Conforme a ello, es el propio Estado el que, a través de la norma penal (procesal o sustantiva, según las legislaciones), establece los límites de tiempo en que puede ejercer la persecución penal. La actividad represiva del Estado no puede ser ejercida de manera indefinida, ya que al hacerlo se quebrantaría el equilibrio que debe existir entre la función de defensa de la sociedad y la protección de derechos y garantías individuales.
Tradicionalmente se ha fundamentado la prescripción en diferentes razones, unas de tipo subjetivo, vinculadas a los cambios que el tiempo opera en la personalidad del delincuente, que determinan la desaparición de su peligrosidad para la sociedad; otras consideradas objetivas y de utilidad social, que señalan que con el transcurso del tiempo desaparece la alarma social y no existe necesidad de prevención general; aquellas de orden procesal que sostienen que existen dificultades en la recolección de elementos probatorios para determinar la culpabilidad o inocencia del presunto autor. También se han aducido razones de política criminal, en sentido que el castigo impuesto mucho tiempo después de la comisión del hecho no alcanza los fines de la pena (prevención especial y prevención general, positiva y negativa), careciendo, en consecuencia, su imposición de razón de ser; así como razones jurídicas, que inciden en la necesidad de eliminar la incertidumbre en las relaciones jurídicas y la desaparición de la intranquilidad causada por el delito.

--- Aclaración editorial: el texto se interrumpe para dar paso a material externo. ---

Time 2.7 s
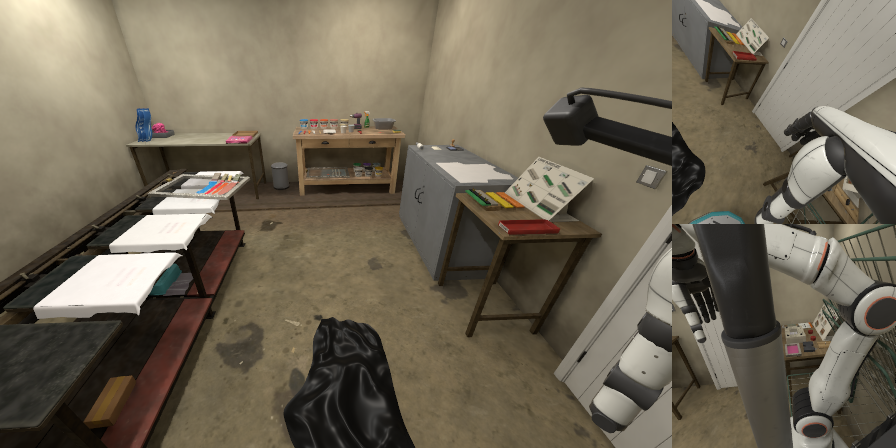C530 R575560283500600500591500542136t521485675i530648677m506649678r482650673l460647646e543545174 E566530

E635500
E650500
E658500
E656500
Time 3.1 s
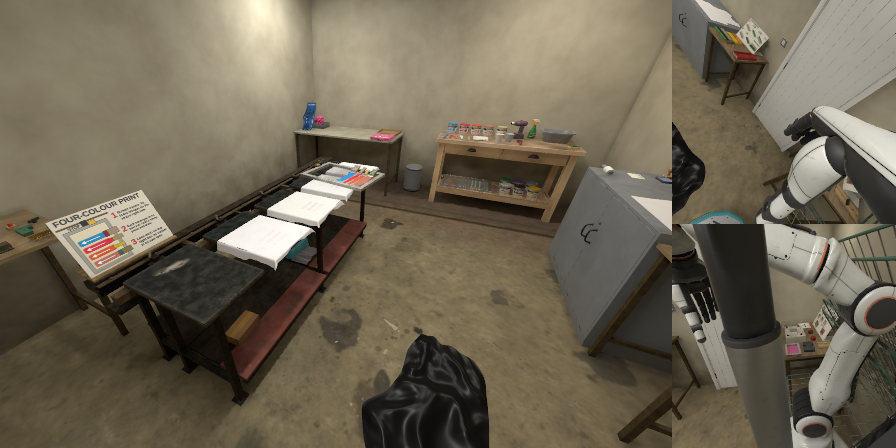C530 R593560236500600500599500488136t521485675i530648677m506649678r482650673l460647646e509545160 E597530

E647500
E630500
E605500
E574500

Si bien los anteriores fundamentos son válidos, actualmente la prescripción debe fundamentarse desde la Constitución, en la medida en que este instituto está íntimamente vinculado con los principios, valores, derechos y garantías constitucionales, fundamentalmente la garantía del debido proceso, la prohibición de indefensión y el derecho a la seguridad jurídica.
Así, respecto al derecho a la defensa, es innegable que si pese al tiempo transcurrido, la acción penal se dirigiera contra el supuesto culpable, llegando inclusive a imponerse una pena, se produciría una grave indefensión, pues los medios de defensa de los que podría servirse el imputado, o ya no existirían o se encontrarían debilitados, corriéndose el riesgo de condenar a un inocente por el tiempo transcurrido. En síntesis, el transcurso del tiempo incrementa el riesgo del error judicial, por encontrarse debilitadas las pruebas de la defensa.

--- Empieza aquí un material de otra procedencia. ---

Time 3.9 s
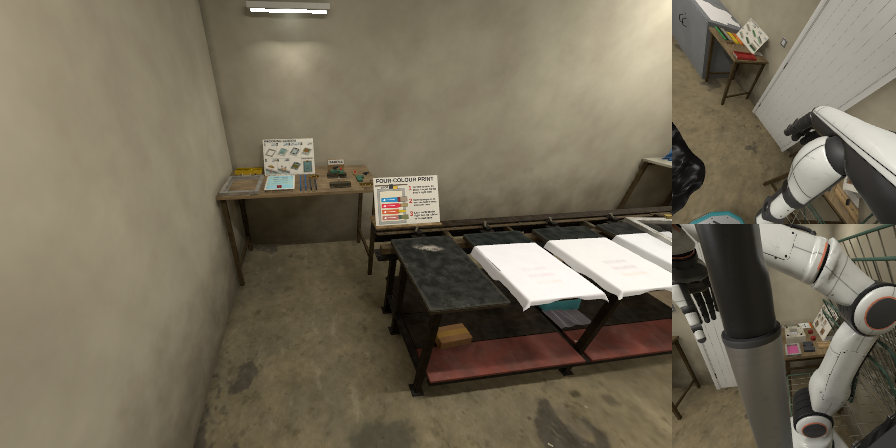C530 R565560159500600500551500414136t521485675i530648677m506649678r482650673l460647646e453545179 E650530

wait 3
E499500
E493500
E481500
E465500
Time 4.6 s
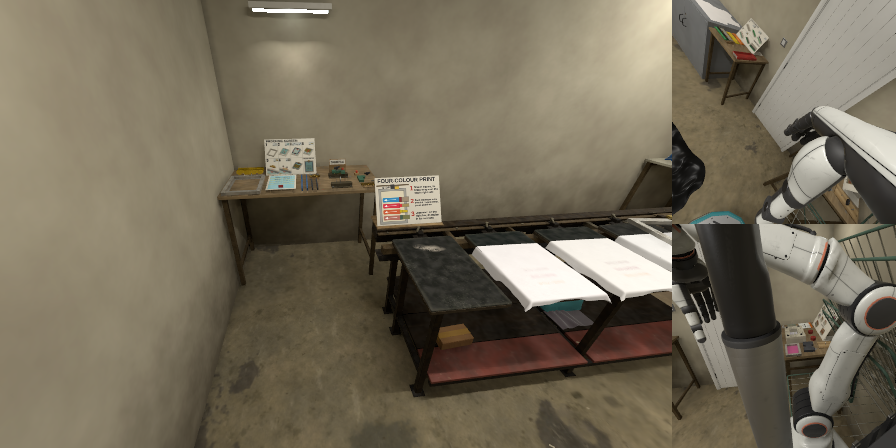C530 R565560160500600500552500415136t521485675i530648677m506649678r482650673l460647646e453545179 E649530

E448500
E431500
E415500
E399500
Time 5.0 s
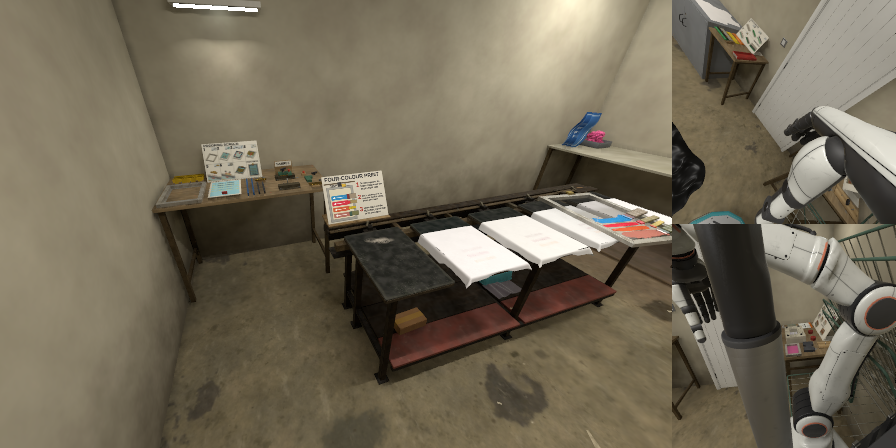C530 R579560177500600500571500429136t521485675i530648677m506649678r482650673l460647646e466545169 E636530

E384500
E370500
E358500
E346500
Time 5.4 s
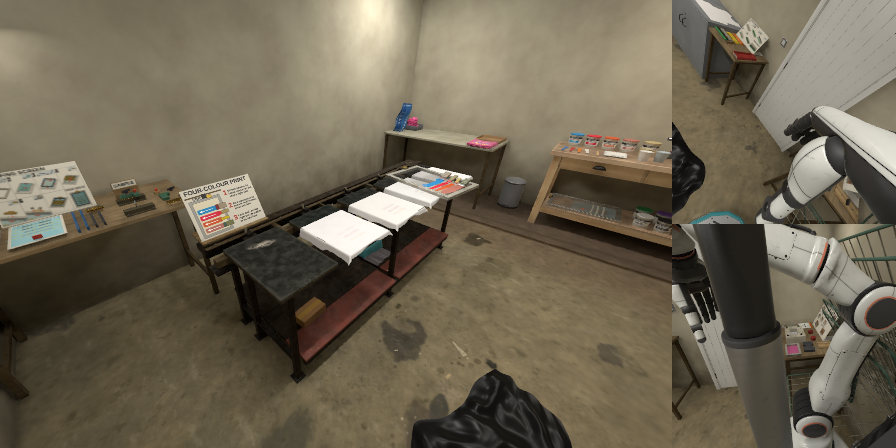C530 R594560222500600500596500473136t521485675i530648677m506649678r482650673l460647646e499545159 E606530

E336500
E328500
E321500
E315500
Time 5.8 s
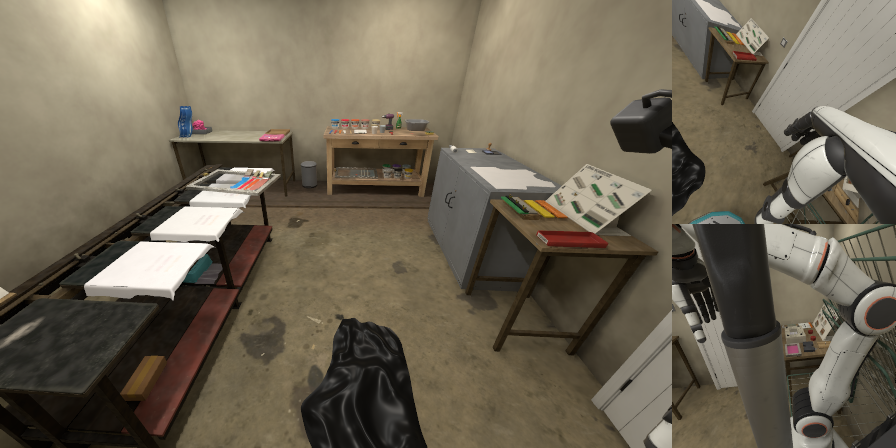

A su vez, el derecho a la defensa se encuentra conectado con la seguridad jurídica, derecho que se garantiza al evitar que se celebren procesos que no gozan de las mínimas garantías que permitan obtener una sentencia justa y que ocasionarían lesión a la garantía del debido proceso.”
De igual forma, el ordenamiento adjetivo penal, si bien establece los tiempos en los cuales se extingue la acción penal por prescripción, empero, también establece las causales por las que ésta se interrumpe y suspende. De esta manera, conforme determina el art. 31 del CPP, la declaratoria de rebeldía del imputado es considerado como causal de extinción por prescripción y existe un catálogo de cuatro supuestos por los que dicho plazo puede ser suspendido, conforme previene el art. 32 del CPP, a saber:
1. Cuando se haya resuelto la suspensión de la persecución penal y esté vigente el periodo de prueba correspondiente.
2. Mientras esté pendiente la presentación del fallo que resuelva las cuestiones prejudiciales planteadas.
3. Durante la tramitación de cualquier forma de antejuicio o de la conformidad de un gobierno extranjero de la que dependa el inicio del proceso.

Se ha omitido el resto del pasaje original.